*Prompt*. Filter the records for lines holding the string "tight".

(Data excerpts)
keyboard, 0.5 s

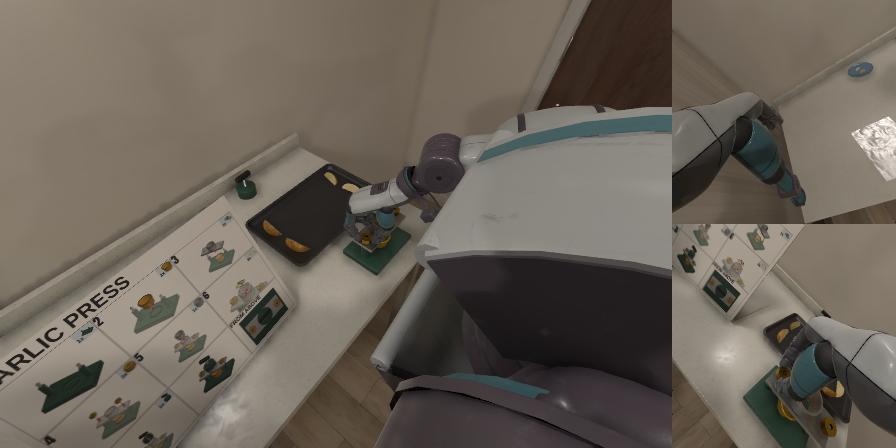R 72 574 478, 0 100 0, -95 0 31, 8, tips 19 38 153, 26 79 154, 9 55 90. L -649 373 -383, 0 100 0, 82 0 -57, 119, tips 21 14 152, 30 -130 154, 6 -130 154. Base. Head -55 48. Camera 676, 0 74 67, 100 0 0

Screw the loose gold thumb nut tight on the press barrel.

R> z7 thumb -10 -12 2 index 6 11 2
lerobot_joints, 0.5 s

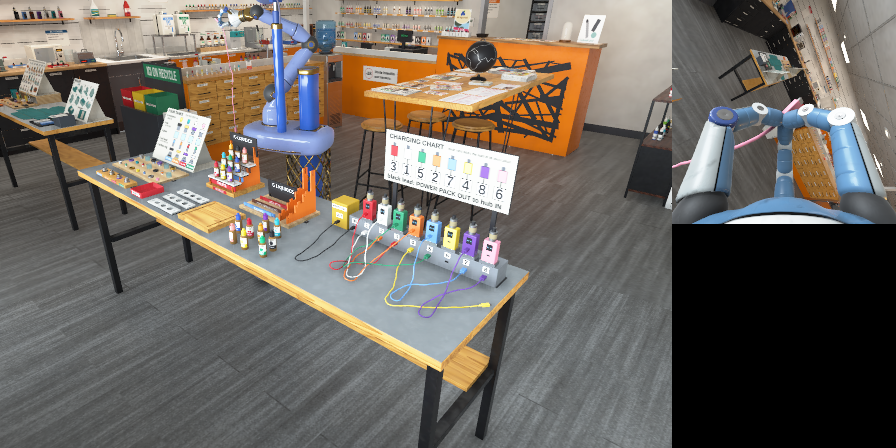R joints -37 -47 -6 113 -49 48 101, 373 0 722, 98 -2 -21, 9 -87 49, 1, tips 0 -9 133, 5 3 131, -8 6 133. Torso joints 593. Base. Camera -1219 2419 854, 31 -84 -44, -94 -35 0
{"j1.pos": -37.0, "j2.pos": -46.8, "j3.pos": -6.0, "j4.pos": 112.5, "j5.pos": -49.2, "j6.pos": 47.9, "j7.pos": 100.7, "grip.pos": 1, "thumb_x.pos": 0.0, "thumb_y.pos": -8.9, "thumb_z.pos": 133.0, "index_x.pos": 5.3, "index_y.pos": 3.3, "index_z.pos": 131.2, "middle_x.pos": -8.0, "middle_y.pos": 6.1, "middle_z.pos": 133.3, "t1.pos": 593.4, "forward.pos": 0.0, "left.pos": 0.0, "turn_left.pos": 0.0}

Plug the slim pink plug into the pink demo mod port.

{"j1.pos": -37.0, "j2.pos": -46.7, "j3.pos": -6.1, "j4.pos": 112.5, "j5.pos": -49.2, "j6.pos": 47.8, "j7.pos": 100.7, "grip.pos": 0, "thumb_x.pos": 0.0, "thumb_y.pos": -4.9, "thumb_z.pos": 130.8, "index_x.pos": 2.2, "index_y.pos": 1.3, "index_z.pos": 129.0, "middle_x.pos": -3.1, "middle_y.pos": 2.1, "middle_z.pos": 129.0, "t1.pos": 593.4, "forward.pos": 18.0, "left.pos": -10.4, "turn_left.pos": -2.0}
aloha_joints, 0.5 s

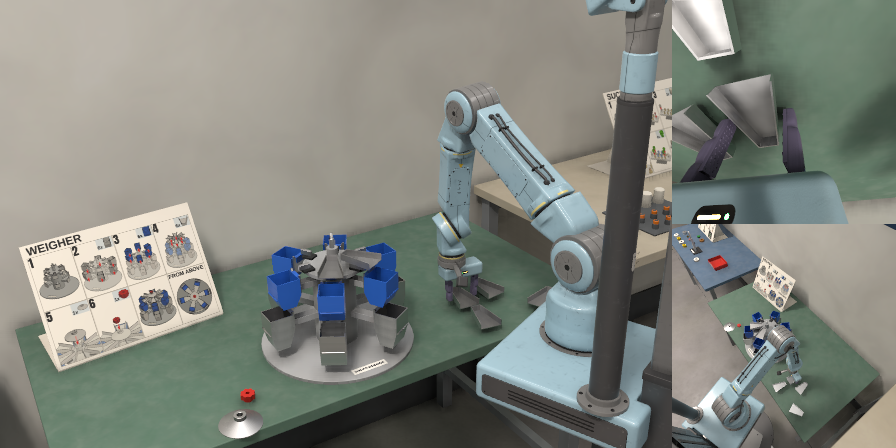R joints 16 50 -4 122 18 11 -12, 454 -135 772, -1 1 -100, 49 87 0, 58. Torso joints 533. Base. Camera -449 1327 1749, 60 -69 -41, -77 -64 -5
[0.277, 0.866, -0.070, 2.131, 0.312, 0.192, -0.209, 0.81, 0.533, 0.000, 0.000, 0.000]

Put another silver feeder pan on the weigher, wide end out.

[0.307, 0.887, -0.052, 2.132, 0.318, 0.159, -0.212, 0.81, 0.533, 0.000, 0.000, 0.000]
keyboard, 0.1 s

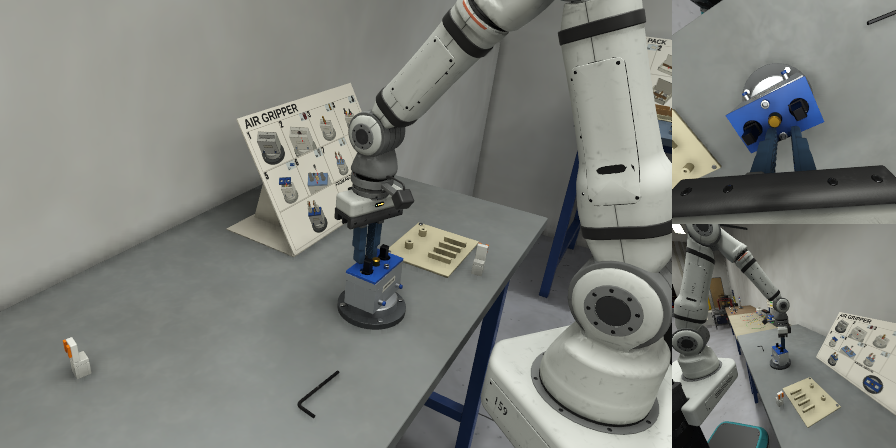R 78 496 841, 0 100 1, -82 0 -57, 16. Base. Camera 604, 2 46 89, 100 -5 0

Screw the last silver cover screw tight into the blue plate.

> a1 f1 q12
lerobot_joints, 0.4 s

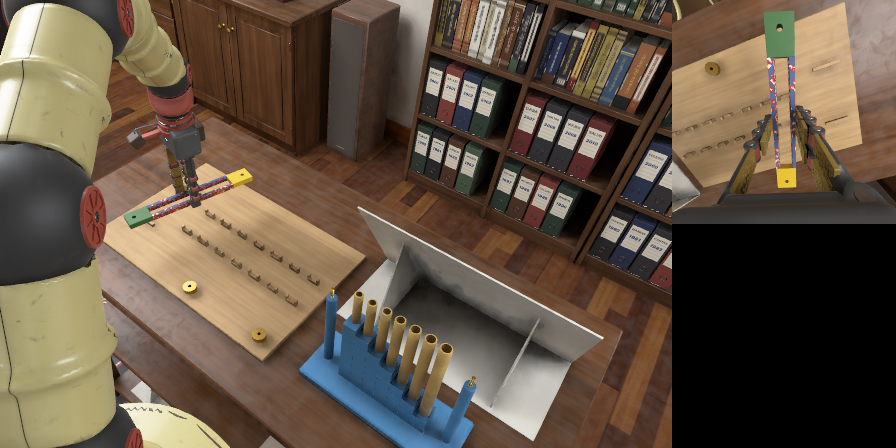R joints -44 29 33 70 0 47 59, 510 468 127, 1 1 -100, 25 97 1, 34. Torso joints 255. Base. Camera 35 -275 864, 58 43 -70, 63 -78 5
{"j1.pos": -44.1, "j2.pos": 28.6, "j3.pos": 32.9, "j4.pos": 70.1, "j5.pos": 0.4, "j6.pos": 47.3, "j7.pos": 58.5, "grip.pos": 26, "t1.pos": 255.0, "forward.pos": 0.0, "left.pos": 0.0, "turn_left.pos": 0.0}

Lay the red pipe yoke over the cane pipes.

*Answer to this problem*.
Screw the loose gold thumb nut tight on the press barrel.
Screw the last silver cover screw tight into the blue plate.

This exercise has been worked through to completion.